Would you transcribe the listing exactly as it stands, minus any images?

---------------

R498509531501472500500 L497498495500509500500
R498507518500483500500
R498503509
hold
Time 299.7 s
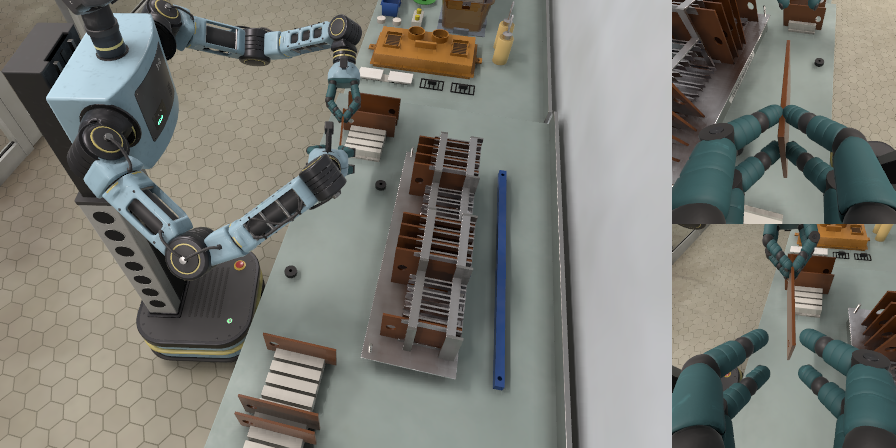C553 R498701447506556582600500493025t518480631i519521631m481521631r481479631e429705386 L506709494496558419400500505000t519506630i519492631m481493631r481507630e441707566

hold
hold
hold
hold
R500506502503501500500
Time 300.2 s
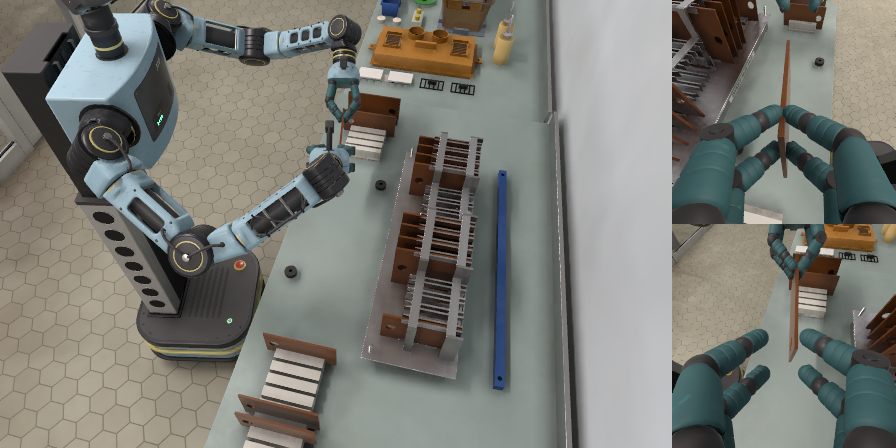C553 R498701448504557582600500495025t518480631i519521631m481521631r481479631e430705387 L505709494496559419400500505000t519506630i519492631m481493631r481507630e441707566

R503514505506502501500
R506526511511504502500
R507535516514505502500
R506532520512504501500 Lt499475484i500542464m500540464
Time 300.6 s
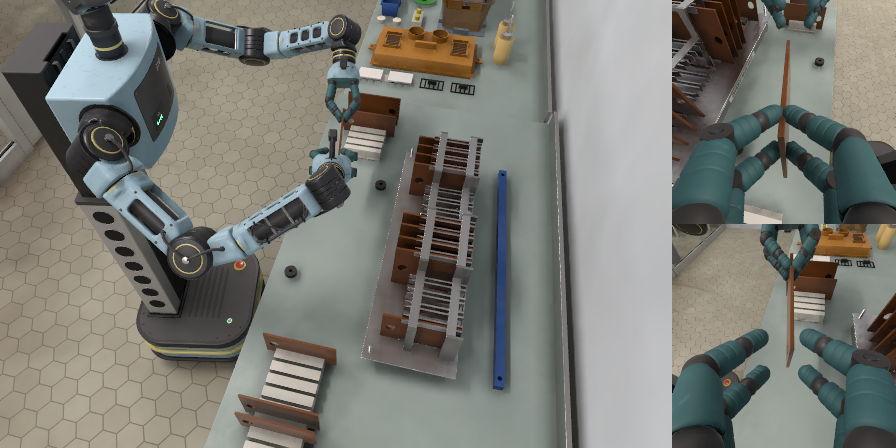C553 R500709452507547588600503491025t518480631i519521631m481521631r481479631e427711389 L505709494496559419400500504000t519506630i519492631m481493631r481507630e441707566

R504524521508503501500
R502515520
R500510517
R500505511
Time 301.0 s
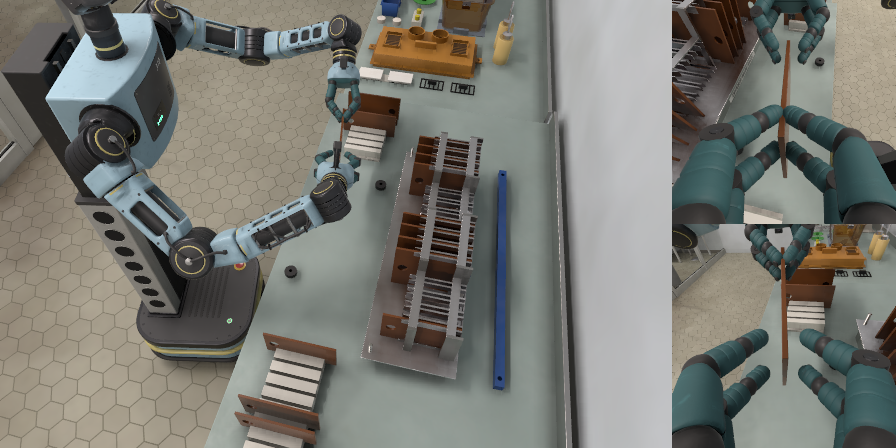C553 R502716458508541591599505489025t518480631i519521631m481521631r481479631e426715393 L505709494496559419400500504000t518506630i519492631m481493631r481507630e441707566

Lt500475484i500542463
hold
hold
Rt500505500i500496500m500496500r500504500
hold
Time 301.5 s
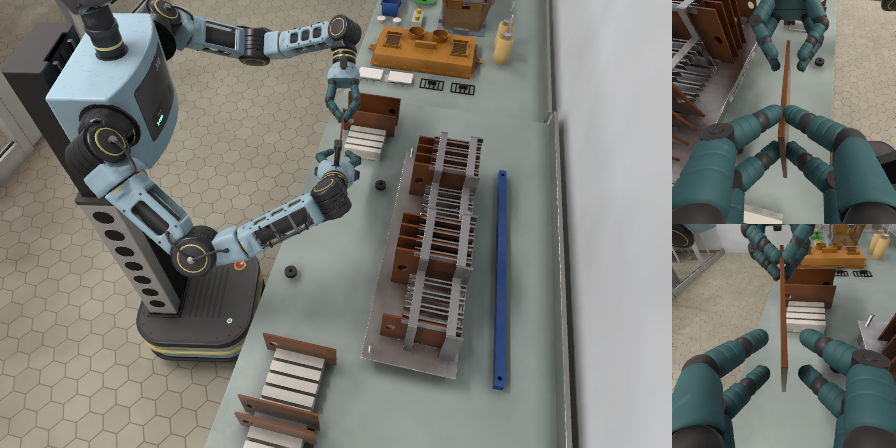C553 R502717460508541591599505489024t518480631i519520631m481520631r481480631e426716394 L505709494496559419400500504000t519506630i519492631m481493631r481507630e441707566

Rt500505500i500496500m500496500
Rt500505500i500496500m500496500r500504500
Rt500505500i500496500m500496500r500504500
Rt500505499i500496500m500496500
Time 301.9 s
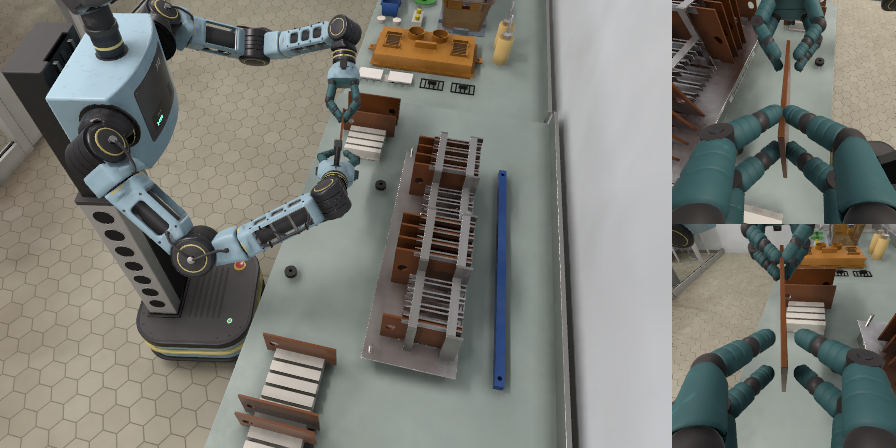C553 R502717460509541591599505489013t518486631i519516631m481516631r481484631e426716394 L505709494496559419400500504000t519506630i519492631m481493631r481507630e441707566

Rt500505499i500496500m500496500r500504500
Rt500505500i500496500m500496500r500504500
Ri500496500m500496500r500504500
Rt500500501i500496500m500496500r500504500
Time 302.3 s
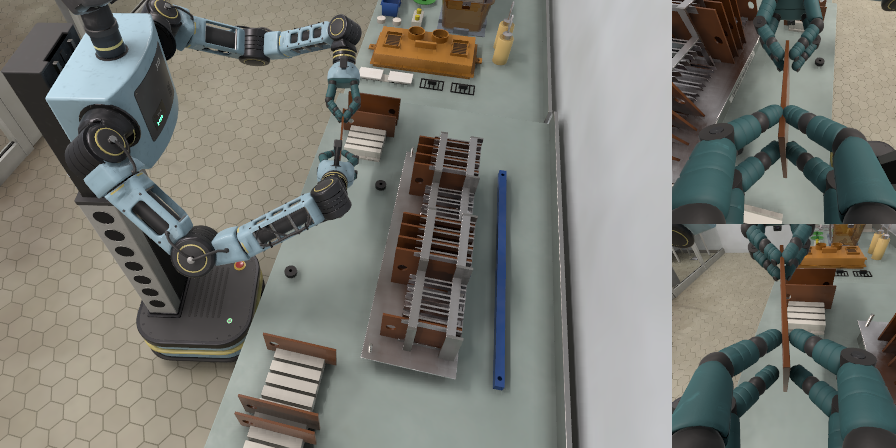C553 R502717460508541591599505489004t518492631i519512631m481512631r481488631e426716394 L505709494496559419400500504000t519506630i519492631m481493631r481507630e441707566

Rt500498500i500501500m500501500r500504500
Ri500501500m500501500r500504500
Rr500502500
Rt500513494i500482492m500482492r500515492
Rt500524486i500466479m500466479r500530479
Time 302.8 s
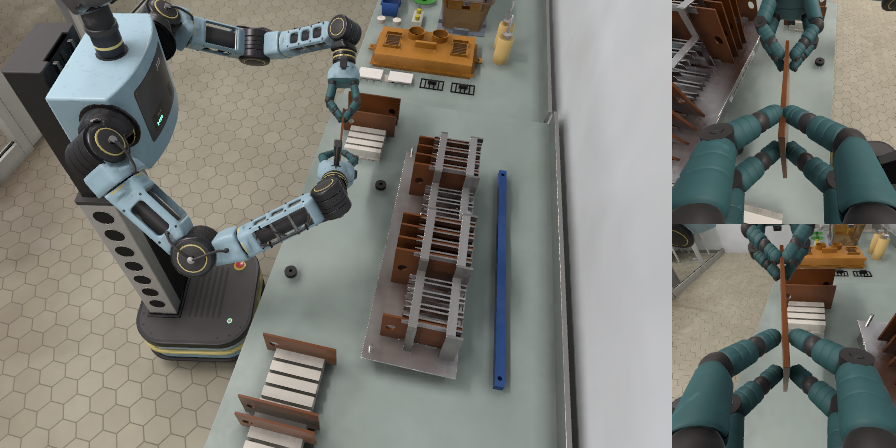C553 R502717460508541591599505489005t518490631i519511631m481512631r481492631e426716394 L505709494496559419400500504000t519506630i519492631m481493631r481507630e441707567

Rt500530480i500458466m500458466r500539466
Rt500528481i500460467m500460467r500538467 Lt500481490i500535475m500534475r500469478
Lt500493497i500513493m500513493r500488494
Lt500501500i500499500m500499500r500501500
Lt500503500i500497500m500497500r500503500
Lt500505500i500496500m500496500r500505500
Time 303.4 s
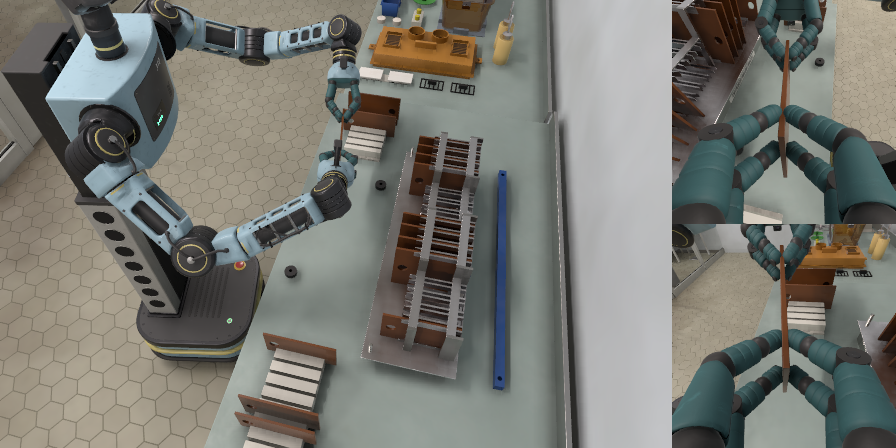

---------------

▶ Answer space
R498509531501472500500 L497498495500509500500
R498507518500483500500
R498503509
hold
Time 299.7 s
C553 R498701447506556582600500493025t518480631i519521631m481521631r481479631e429705386 L506709494496558419400500505000t519506630i519492631m481493631r481507630e441707566

hold
hold
hold
hold
R500506502503501500500
Time 300.2 s
C553 R498701448504557582600500495025t518480631i519521631m481521631r481479631e430705387 L505709494496559419400500505000t519506630i519492631m481493631r481507630e441707566

R503514505506502501500
R506526511511504502500
R507535516514505502500
R506532520512504501500 Lt499475484i500542464m500540464
Time 300.6 s
C553 R500709452507547588600503491025t518480631i519521631m481521631r481479631e427711389 L505709494496559419400500504000t519506630i519492631m481493631r481507630e441707566

R504524521508503501500
R502515520
R500510517
R500505511
Time 301.0 s
C553 R502716458508541591599505489025t518480631i519521631m481521631r481479631e426715393 L505709494496559419400500504000t518506630i519492631m481493631r481507630e441707566

Lt500475484i500542463
hold
hold
Rt500505500i500496500m500496500r500504500
hold
Time 301.5 s
C553 R502717460508541591599505489024t518480631i519520631m481520631r481480631e426716394 L505709494496559419400500504000t519506630i519492631m481493631r481507630e441707566

Rt500505500i500496500m500496500
Rt500505500i500496500m500496500r500504500
Rt500505500i500496500m500496500r500504500
Rt500505499i500496500m500496500
Time 301.9 s
C553 R502717460509541591599505489013t518486631i519516631m481516631r481484631e426716394 L505709494496559419400500504000t519506630i519492631m481493631r481507630e441707566

Rt500505499i500496500m500496500r500504500
Rt500505500i500496500m500496500r500504500
Ri500496500m500496500r500504500
Rt500500501i500496500m500496500r500504500
Time 302.3 s
C553 R502717460508541591599505489004t518492631i519512631m481512631r481488631e426716394 L505709494496559419400500504000t519506630i519492631m481493631r481507630e441707566

Rt500498500i500501500m500501500r500504500
Ri500501500m500501500r500504500
Rr500502500
Rt500513494i500482492m500482492r500515492
Rt500524486i500466479m500466479r500530479
Time 302.8 s
C553 R502717460508541591599505489005t518490631i519511631m481512631r481492631e426716394 L505709494496559419400500504000t519506630i519492631m481493631r481507630e441707567

Rt500530480i500458466m500458466r500539466
Rt500528481i500460467m500460467r500538467 Lt500481490i500535475m500534475r500469478
Lt500493497i500513493m500513493r500488494
Lt500501500i500499500m500499500r500501500
Lt500503500i500497500m500497500r500503500
Lt500505500i500496500m500496500r500505500
Time 303.4 s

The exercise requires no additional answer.